Peanut Tempeh Stir Fry
with Gingered Lime Cauliflower Rice
- 8 tempeh
- 1 oz fresh ginger
- 2 garlic cloves
- 6 oz sugar snap peas
- 1 carrot
- 1 lime
- 12 oz cauliflower rice
- ⅓ cup peanut sauce
- ¼ cup peanuts
- 3 tbsp + 2 tsp vegetable oil*
- Salt and pepper*
- *Not Included
- For full ingredient list, see Nutrition
- Medium saucepan
- Large nonstick skillet
- Microplane or zester
Using your hands, crumble the tempeh. Peel and mince the ginger and garlic. Halve the sugar snap peas on the diagonal. Peel, trim, and cut the carrot on the diagonal. Zest and halve the lime.

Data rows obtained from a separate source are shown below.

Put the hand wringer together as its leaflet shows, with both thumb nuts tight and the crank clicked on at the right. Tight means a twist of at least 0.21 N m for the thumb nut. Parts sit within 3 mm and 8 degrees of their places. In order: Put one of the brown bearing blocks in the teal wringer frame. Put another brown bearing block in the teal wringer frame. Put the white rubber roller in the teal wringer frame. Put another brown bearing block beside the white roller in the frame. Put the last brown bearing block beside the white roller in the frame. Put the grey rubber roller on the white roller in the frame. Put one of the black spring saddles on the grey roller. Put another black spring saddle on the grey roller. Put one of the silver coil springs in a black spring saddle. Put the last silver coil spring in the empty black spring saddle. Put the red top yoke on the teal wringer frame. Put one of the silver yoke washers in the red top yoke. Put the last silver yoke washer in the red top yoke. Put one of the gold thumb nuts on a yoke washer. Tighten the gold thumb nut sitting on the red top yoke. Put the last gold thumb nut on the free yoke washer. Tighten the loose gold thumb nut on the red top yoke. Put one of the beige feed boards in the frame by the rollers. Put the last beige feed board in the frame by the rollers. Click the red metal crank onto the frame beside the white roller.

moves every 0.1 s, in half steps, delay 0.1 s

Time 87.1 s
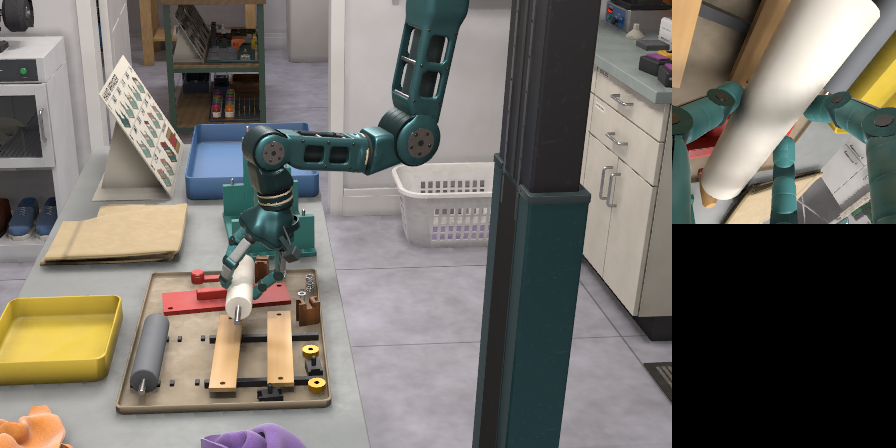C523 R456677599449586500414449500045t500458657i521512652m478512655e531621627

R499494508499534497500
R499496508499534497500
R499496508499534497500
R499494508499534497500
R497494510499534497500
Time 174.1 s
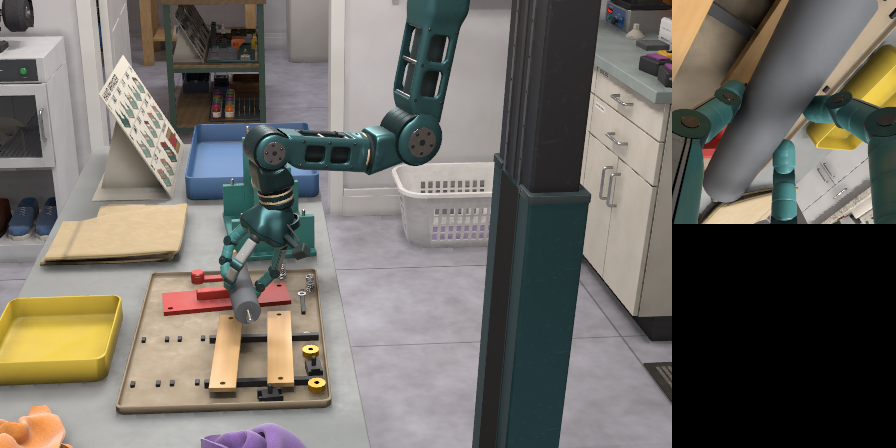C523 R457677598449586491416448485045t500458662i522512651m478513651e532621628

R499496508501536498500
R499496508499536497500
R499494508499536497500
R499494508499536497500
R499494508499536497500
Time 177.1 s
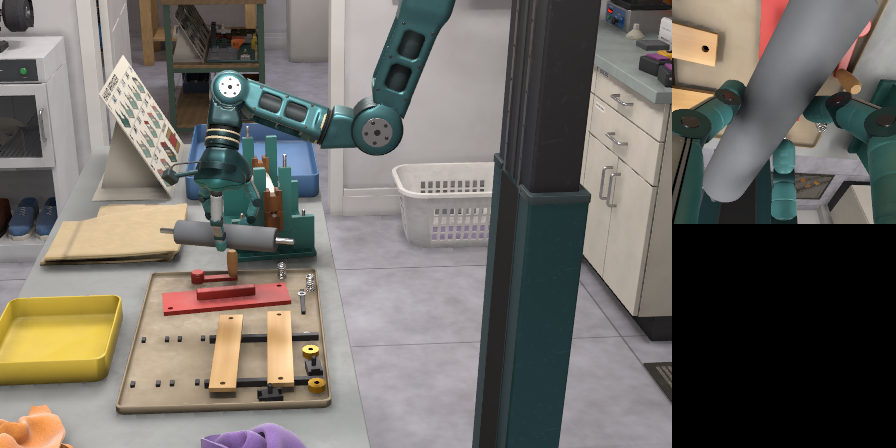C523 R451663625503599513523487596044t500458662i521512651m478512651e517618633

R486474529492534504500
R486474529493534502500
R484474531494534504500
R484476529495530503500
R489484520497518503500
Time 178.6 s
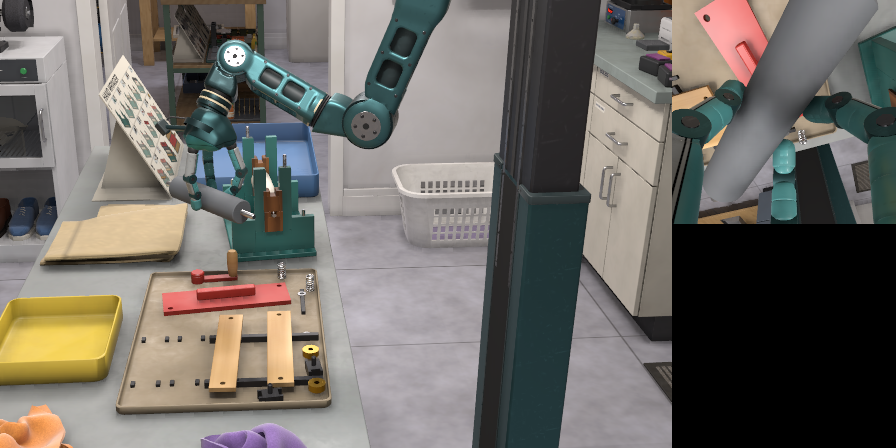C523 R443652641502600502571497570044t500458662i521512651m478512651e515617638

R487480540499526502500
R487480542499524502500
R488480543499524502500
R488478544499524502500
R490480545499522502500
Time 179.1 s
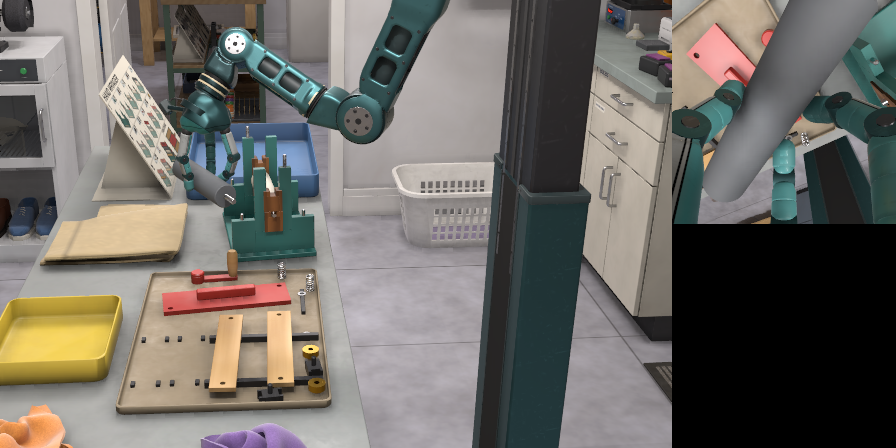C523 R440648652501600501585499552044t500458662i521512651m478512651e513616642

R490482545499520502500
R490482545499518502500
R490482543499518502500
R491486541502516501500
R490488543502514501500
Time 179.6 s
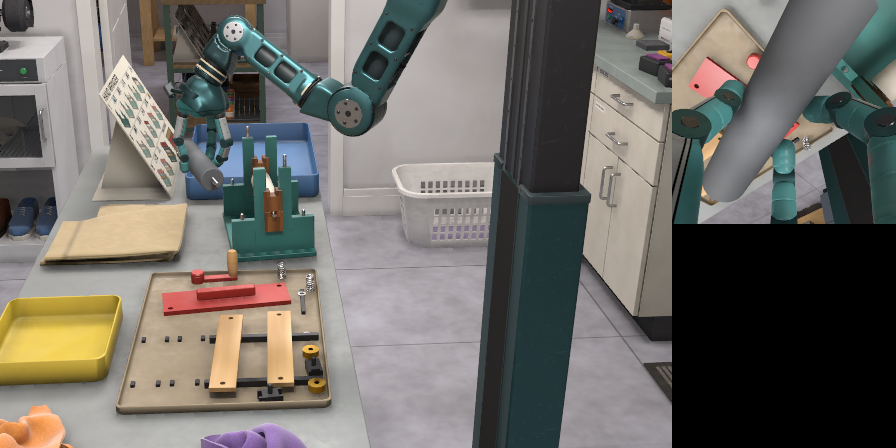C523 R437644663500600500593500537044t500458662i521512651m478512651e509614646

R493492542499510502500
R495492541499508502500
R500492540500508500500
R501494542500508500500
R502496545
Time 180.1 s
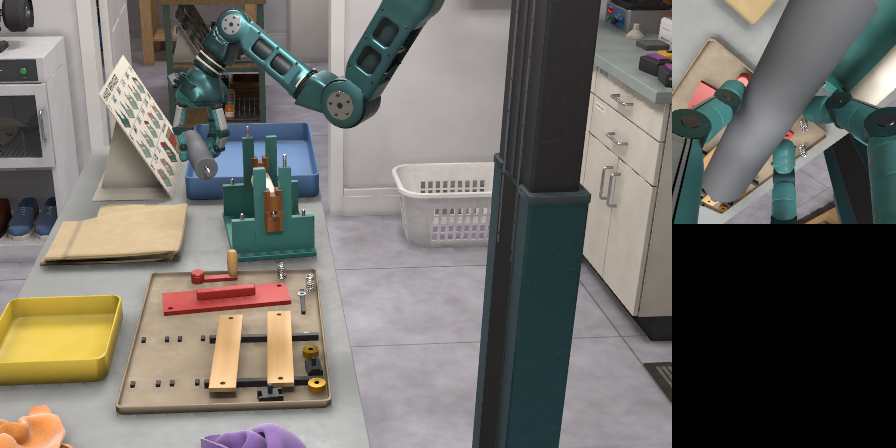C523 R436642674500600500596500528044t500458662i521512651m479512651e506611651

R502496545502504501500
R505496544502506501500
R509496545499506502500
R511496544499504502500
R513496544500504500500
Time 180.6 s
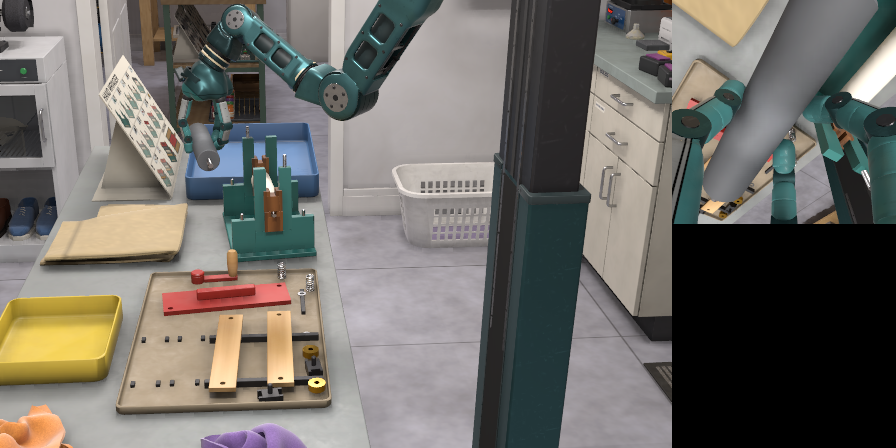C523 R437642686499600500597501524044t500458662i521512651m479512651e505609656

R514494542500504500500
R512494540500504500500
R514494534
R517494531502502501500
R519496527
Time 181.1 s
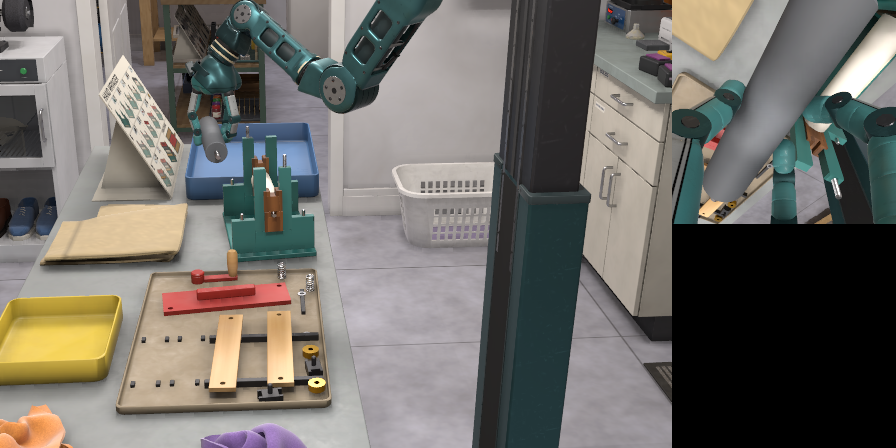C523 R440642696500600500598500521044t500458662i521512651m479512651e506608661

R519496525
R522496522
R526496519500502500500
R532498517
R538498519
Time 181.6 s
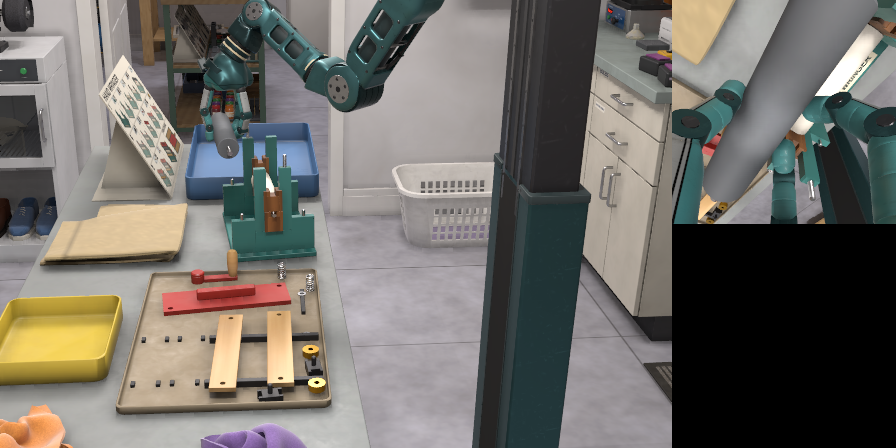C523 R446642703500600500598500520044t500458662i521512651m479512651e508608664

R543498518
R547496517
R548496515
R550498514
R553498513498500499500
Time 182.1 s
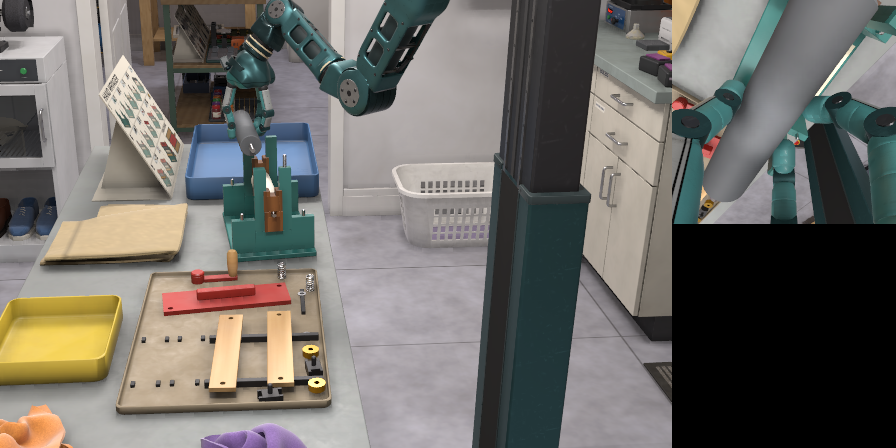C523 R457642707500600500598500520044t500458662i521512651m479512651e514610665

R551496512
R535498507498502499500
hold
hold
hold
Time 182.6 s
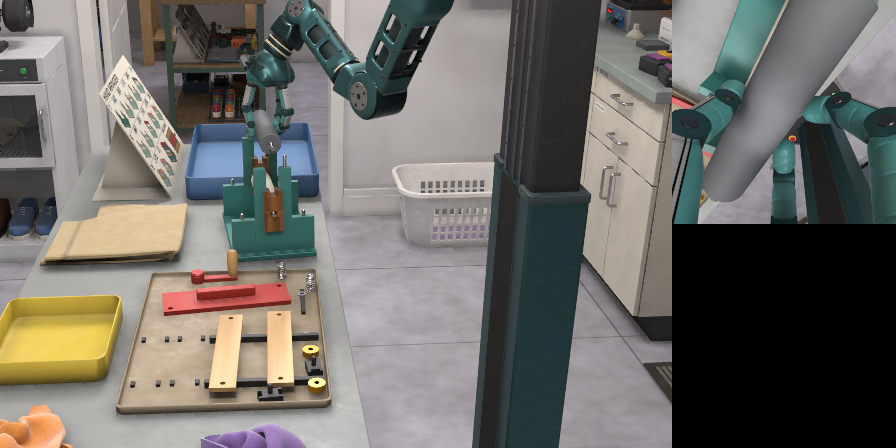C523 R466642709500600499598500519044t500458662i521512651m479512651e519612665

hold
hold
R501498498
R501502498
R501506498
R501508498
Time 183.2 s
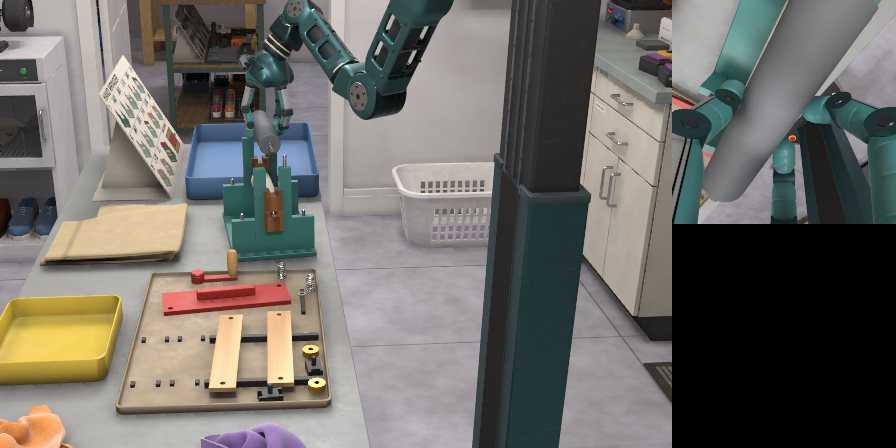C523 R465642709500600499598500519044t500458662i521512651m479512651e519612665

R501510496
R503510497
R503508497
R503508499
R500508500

Place a large nonstick skillet over medium-high heat with 2 tbsp vegetable oil. Once hot, add the crumbled tempeh, sprinkle with salt and pepper, and cook, tossing occasionally, until crispy and well browned, about 3 to 4 minutes per side. Transfer to a plate and cover to keep warm.
Return the large nonstick skillet to medium-high heat with 1 tbsp vegetable oil. Once the oil is hot, add the minced garlic, halved sugar snap peas, and cut carrot. Cook until lightly browned and tender, about 5 to 6 minutes.
Place a medium saucepan over medium-high heat with 2 tsp vegetable oil. Once hot, add the minced ginger and cauliflower rice and cook until tender, about 3 to 5 minutes. Add half the lime juice, lime zest, and a pinch of salt and pepper. Cook, stirring occasionally, about 2 to 3 minutes.
Add the crispy tempeh, spicy peanut sauce, and a pinch of salt and pepper to the sautéed vegetables and toss to evenly coat. Cut the remaining lime into wedges.
Divide the gingered lime cauliflower rice between bowls. Top with the peanut tempeh stir fry. Sprinkle with peanuts and serve with a side of lime wedges. Bon appétit!